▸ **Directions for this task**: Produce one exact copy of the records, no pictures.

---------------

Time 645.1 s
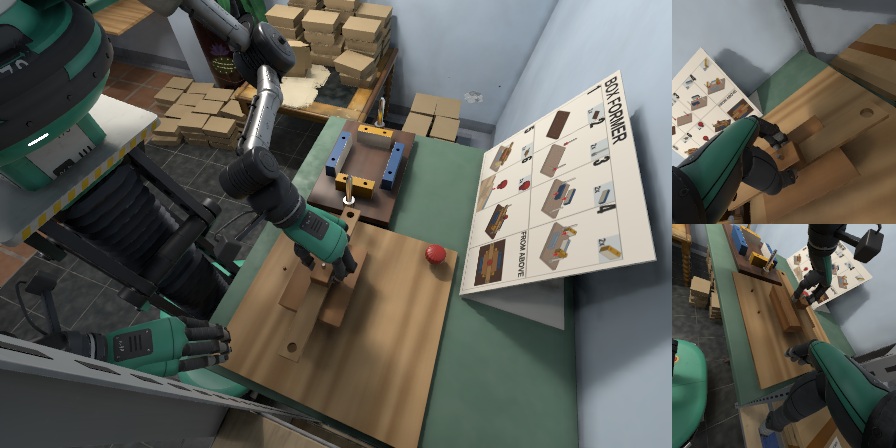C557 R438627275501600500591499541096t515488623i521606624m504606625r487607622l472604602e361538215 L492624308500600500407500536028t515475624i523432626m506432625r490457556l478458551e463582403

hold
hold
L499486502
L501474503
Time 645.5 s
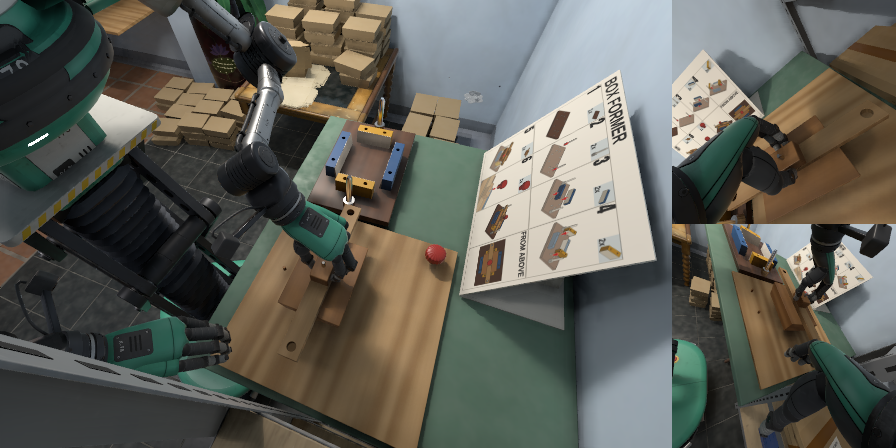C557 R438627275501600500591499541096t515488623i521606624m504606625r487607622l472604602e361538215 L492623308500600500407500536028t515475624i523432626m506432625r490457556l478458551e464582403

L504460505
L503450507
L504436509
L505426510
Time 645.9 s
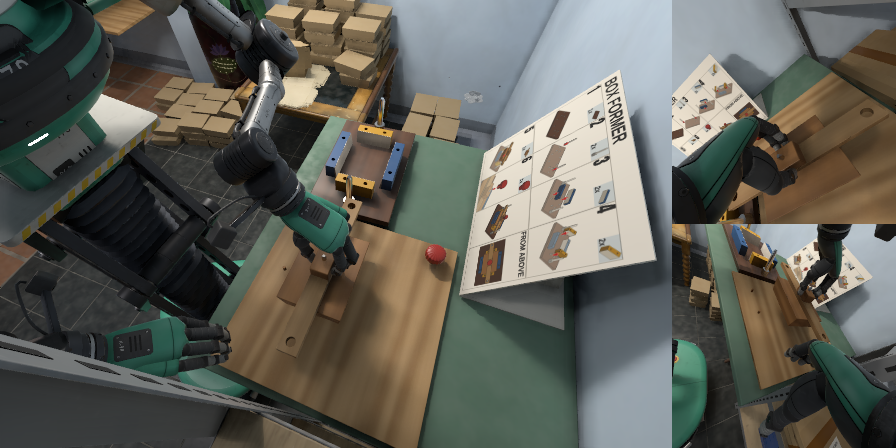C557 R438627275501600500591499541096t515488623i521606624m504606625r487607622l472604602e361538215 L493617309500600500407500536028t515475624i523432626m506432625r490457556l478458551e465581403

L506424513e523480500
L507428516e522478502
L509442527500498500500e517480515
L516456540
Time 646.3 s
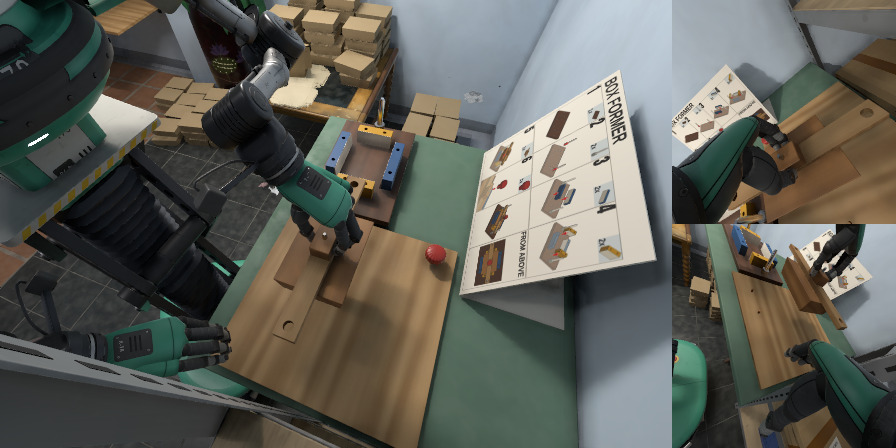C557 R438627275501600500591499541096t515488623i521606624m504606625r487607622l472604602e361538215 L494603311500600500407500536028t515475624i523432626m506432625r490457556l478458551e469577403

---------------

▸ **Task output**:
Time 645.1 s
C557 R438627275501600500591499541096t515488623i521606624m504606625r487607622l472604602e361538215 L492624308500600500407500536028t515475624i523432626m506432625r490457556l478458551e463582403

hold
hold
L499486502
L501474503
Time 645.5 s
C557 R438627275501600500591499541096t515488623i521606624m504606625r487607622l472604602e361538215 L492623308500600500407500536028t515475624i523432626m506432625r490457556l478458551e464582403

L504460505
L503450507
L504436509
L505426510
Time 645.9 s
C557 R438627275501600500591499541096t515488623i521606624m504606625r487607622l472604602e361538215 L493617309500600500407500536028t515475624i523432626m506432625r490457556l478458551e465581403

L506424513e523480500
L507428516e522478502
L509442527500498500500e517480515
L516456540
Time 646.3 s
C557 R438627275501600500591499541096t515488623i521606624m504606625r487607622l472604602e361538215 L494603311500600500407500536028t515475624i523432626m506432625r490457556l478458551e469577403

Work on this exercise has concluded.